Dwarskijker van woensdag 28 februari 2024
Het ritje met de trein van Boxmeer naar Cuijk is lang genoeg om te zien wat ik al wist: dat het zeiknat is overal. De aarde heeft zich de afgelopen maanden met volle overtuiging volgezogen, maar daarna, toen de sponzen bodem verzadigd was, alles wat te veel was weer uitgespuugd. De akkers spiegelen een voorbijrazend treintje.
Ik zie de slang voor me die al wekenlang uit het kelderraam steekt van dat huis in de buurt dat de pech heeft van een te diep gegraven kelder of te weke muren. Ik herinner me het verhaal uit de krant over dat huis in Cuijk waar de dompelpompen continu aanstaan en zie voor me hoe vrijwilligers dagelijks de vloer van de kantine van voetbalvereniging Vitesse ‘08 moeten leegzuigen. Al dat water, het lijkt de zondvloed wel. Misschien moeten we de bouw van een ark overwegen.

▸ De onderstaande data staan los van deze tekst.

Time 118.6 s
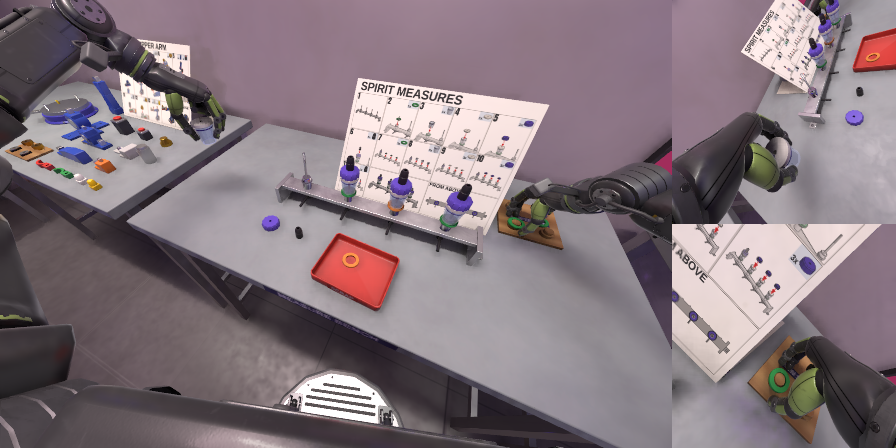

Wie nemen we mee? Een koppeltje hermelijnen verdient in ieder geval een plekje, vind ik. Het velletje wordt nog elke winter wit, terwijl de sneeuw, waarin ie zich verstoppen kan, wegblijft. Zo is het beestje een makkelijke prooi voor de vos. De Amerikaanse rivierkreeft? Mijn eerste reflex: nee, geen exoten op onze Hollandse ark. Maar dan: wie ben ik om de ander uit te sluiten? Ik besluit tot een diplomatiek compromis: twee mannetjes.
De jongen tegenover me rijdt zwart. Om de paar minuten kijkt hij benauwd de gang in: hoort hij daar de stap van de controleur?
In een hoek van de coupé staat een glazen pot met onbestemde inhoud verweesd te wezen. Als ik de trein uitstap, bestudeer ik het etiket. Het zijn Bratröllchen. Rolmopsen, stukjes haring in een Duitse pot.
Niet vergeten in te pakken, straks, als de ark klaar is. Een paar dozijn potten rolmops. Met uitjes en augurken. Hmm.